Last week, Calvin welcomed venture capitalist and thought leader Bruce Friedrich to give lectures on Wednesday and Thursday afternoon as part of the ninth annual “Animals and the Kingdom of God” lecture series.
The talks were aimed at appealing to a wide breadth of individuals as they were sponsored by Calvin’s biology, business, philosophy and economics departments, as well as the Calvin Center for Innovation in Business.
The Wednesday talk, titled “The Future of Protein: Blending Markets and Food Technology to Solve Some of the World’s Biggest Problems,” focused on emerging food technology systems working to create more sustainable nutrition. Friedrich, a graduate of Georgetown University Law Center, opened the lecture by asking the audience to consider the amount of food that they waste every day.
He posed the question, “Which of you would throw away nine plates of spaghetti just to eat one plate of spaghetti?” This was an analogy meant to introduce the ways in which animal agriculture is an inefficient means of food production and how it will not be able to sustain 2050’s projected population of nine billion people.
Friedrich’s suggested solution to this problem is encompassed in the work of The Good Food Institute (GFI), where he serves as executive director. GFI “works with scientists, inventors and entrepreneurs to make groundbreaking good food a reality,” according to the organization’s website.
In addition, the website says they “focus on cultured and plant-based meat, and eggs—products that are more delicious, safer to eat and better for the planet then their outdated counterparts.” The four main areas Friedrich and his organization focus on addressing are issues of global hunger, environmental consequences, human health consequences and intensification of animal treatment.
Friedrich explained that on average, one hundred million metric tons of wheat and corn are converted into biofuel per year while millions of people go hungry.
“To say it simply, eating less meat helps fight hunger,” quoted Friedrich from Oxfam America. He went onto describe how the process of plant-based products require significantly less stages and resources to be produced compared to typical meat products.
“The food system as it exists is broken and it leads to global hunger because of our desire, in developed countries, to eat animal products,” said Friedrich.
To bring home his ideas on the negative impacts of animal agriculture, Friedrich used “Livestock’s Long Shadow,” a paper published by the United Nations Food and Agriculture Organization, to express the effects of animal agriculture on land degradation, climate change, air pollution and water conservation.
He also spoke about the growing industry of cultivated animal products, or companies that use animals’ cells to grow meat. Companies, such as Clara Foods, Muufri and Memphis Meats, are hoping to bring these products to the shelves of stores in as soon as five years.
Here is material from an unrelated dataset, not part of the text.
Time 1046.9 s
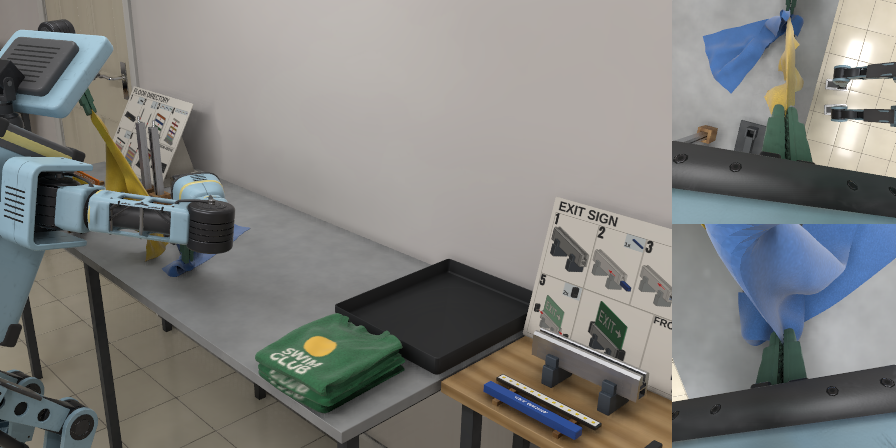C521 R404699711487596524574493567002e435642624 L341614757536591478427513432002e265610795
“This is absolutely the future of meat,” said CEO of Memphis Meats Uma Valeti according to CBC News. “We plan to do to animal agriculture what the car did to the horse and buggy. Cultured meat will completely replace the status quo and make raising animals to eat them simply unthinkable.”
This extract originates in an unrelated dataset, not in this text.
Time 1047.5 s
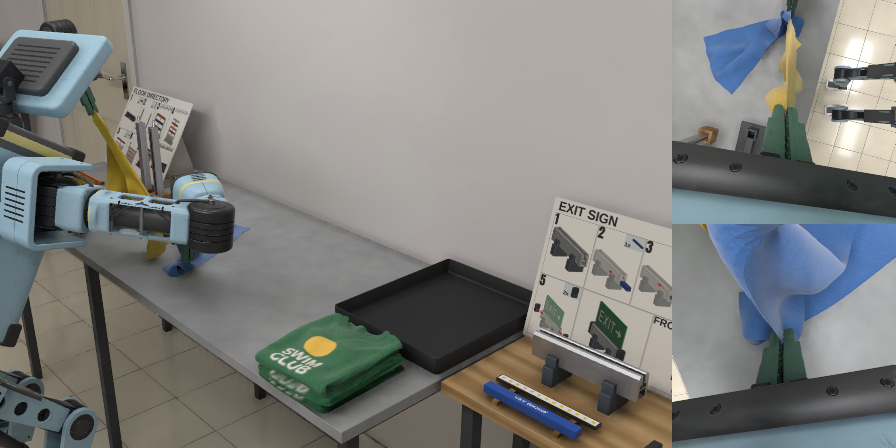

On Thursday, Friedrich shifted gears in his talk titled, “The Kingdom of God is Within You, Diet as an Invocation of Christ,” as he discussed the merciful treatment of animals from a Christian view, as well as once more emphasizing the inefficiencies of animal agriculture.
Friedrich is a vegan of 28 years who converted after reading “Diet for a Small Planet” by Frances Moore Lappe. He shared some statistics that caused gasping and laughter within the audience, such as one from the Sierra Club that stated if a person cuts meat consumption by 20 percent, it is the equivalent of switching from a Sedan to a Hybrid. He also stated that animal agriculture causes 40 percent more global warming than all modes of transportation combined.
On a smaller scale, Friedrich honed in on the health aspect of consuming less meat, sharing how heart disease is the number one killer in America and how prevention and even treatment can result from changing to a plant-based diet.
At the end of the lecture, Friedrich challenged the audience, Christ-followers and non-followers alike, to consider his points on how faith can be lived out in the diets they choose and how the environment, animals and people in poverty can benefit from a change in diet as well.
“I think Bruce Friedrich made some important connections to the way that our choices in diet can so often be inefficient and unjust, inclusive of both animals and the almost 800 million starving people in our world,” said student and lecture attendee Jonathan Manni. “I think he raised an excellent, thought-provoking question.”